Diabetics tend to be at greater risk of lower limb amputation from foot problems because their condition can reduce the sensation and blood circulation in their feet. Whereas the pain from a minor cut, abrasion or blister would immediately be noticeable to someone who can feel their feet normally, alerting them to the need to protect the damaged skin to let it heal, a diabetic who cannot feel their feet will remain unaware of the cut or blister until it has developed into an ulcer or become infected and is more difficult to treat. The problem is compounded when the diabetic also has impaired vision from retinopathy, preventing them from carrying out effective visual checks of their feet.

How can diabetics care for their feet to reduce their risk of lower limb amputation?

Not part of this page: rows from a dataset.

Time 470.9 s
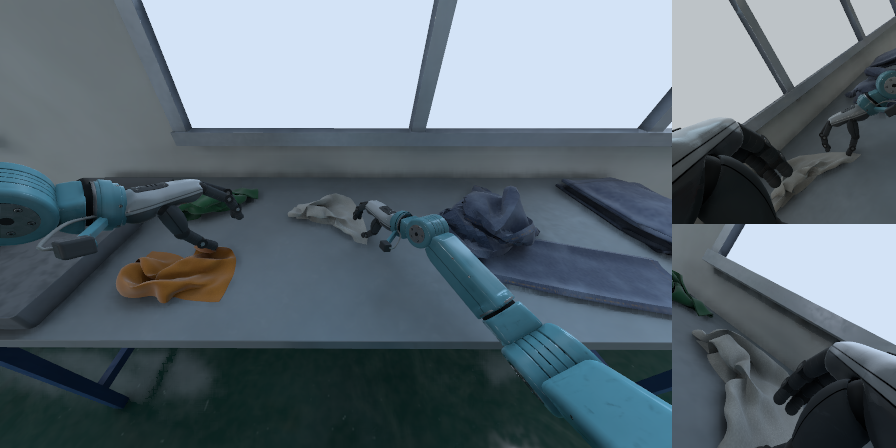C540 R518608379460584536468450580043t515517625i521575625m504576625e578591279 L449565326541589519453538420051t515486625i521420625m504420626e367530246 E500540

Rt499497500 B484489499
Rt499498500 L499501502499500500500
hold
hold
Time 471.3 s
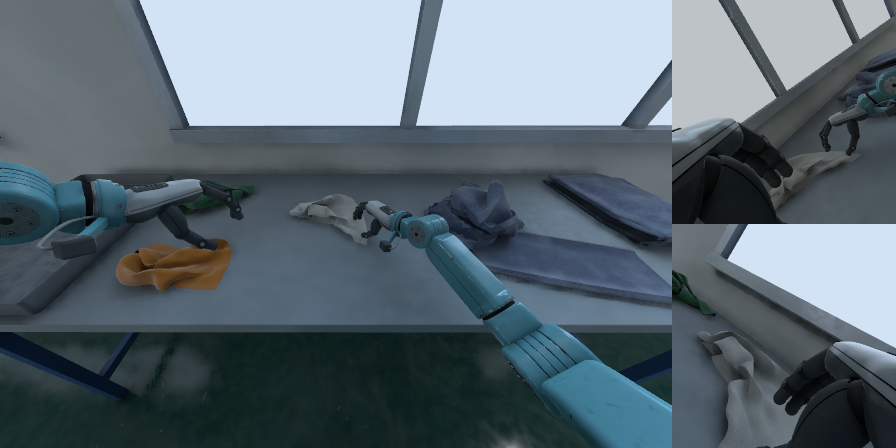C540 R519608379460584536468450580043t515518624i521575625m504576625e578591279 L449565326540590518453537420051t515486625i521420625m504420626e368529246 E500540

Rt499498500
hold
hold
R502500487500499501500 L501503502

Diabetics should carry out visual foot checks daily. If necessary, owing to impaired eyesight, they should seek the help of someone else who can carry out the checks for them, to ensure that minor injuries are spotted and medical help sought as soon as possible after any injury occurs. In addition to their own checks, diabetics should have regular check-ups with trained healthcare professionals and access to foot-care specialists and multi-disciplinary foot-care teams.

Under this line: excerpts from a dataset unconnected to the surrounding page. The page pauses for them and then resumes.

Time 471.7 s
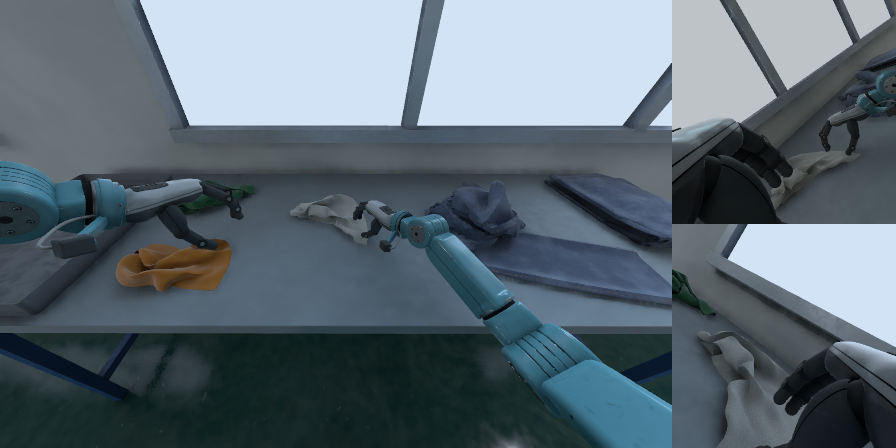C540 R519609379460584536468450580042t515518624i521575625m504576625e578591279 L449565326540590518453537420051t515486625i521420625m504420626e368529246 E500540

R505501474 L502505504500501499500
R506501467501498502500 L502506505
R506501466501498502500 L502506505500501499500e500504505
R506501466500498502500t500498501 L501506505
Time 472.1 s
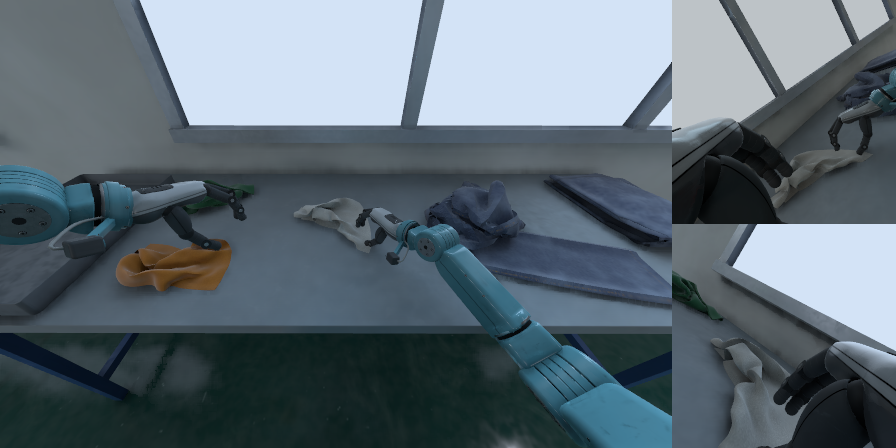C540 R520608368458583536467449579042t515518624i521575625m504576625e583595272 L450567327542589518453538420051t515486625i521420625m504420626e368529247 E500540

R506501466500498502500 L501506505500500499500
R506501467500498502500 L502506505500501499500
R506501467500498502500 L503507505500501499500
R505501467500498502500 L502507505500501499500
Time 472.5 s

It is essential that diabetics see their GP immediately if they feel generally unwell or if their feet have any of the following:

  • Minor cuts
  • Blisters
  • Redness, warmth and swelling
  • Discharge or fluid which oozes from the foot into socks or tights

GP treatment might include:

  • Antibiotics
  • Instructions to rest the foot
  • A review of their diabetic medication and management
  • Referral to a foot-care specialist
  • A personal care plan

What is Charcot foot?

Charcot foot is a serious, limb threatening complication of diabetes and arises from a combination of factors, including reduced muscle control and tissue damage and loss of sensation from diabetic neuropathy.

The condition is often triggered by a minor injury, such as a sprain or a twisted ankle but, unnoticed and untreated, it develops into something far more serious as the bones of the ankle and foot degenerate and deform. If incorrectly treated, Charcot foot can lead to disability and amputation.

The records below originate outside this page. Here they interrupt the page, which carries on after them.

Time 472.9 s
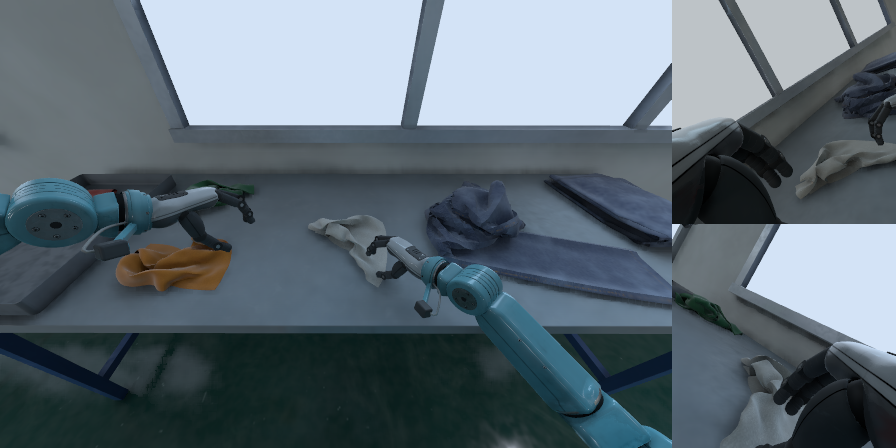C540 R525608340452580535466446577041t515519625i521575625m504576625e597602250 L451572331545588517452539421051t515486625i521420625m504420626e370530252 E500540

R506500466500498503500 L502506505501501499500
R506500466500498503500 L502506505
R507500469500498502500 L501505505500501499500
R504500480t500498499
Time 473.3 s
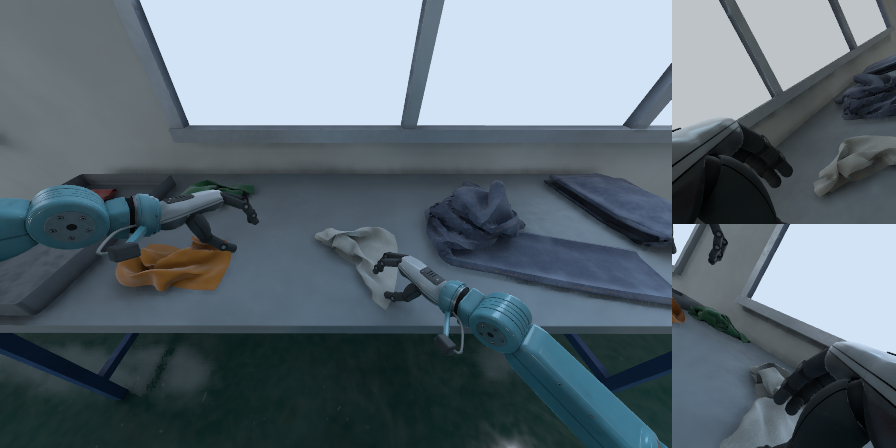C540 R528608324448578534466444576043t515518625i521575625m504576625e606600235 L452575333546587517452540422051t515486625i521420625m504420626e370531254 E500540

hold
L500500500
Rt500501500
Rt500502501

Diabetics are at increased risk of Charcot foot because as their condition causes their gait and balance deteriorate, they are more susceptible to sprains, knocks and cuts. They are then less likely to be aware of their injury, continuing to weight-bear and walk on the injured foot, which further damages the bones and tissues leading to serious disability.

How can diabetics reduce their risk of Charcot foot?

As with all diabetic foot conditions, the key to reducing the risk of Charcot foot is vigilant foot care, good diabetic health management, regular check-ups and prompt medical treatment of any injury (however minor).

The risk of Charcot foot is increased by:

  • Poorly controlled diabetes
  • Reduced sensation (neuropathy) in the feet
  • Impaired vision
  • Existing ulceration

What are the symptoms of Charcot foot?

Symptoms suggestive of Charcot foot include:

  • Redness or swelling of the foot or ankle
  • The skin feels warmer at the site of the injury
  • A deep aching feeling
  • Deformation of the foot

If Charcot foot is suspected or diagnosed, the sufferer should be referred immediately to a multidisciplinary foot care team. Treatment will include taking weight-bearing pressure off the foot and immobilising the foot to allow it to heal in the correct position by putting it in a plaster cast. The patient will undergo regular x-rays and appointments with a podiatrist to monitor the condition.

Sufferers of Charcot foot have a high risk of further serious complications from infection and must remain vigilant about injuries or changes to their feet. If there is any sign of new ulceration, a wound, swelling or discolouration, the patient must be referred within 24 hours to a multidisciplinary foot care team as any infection must be treated urgently to avoid the need for amputation.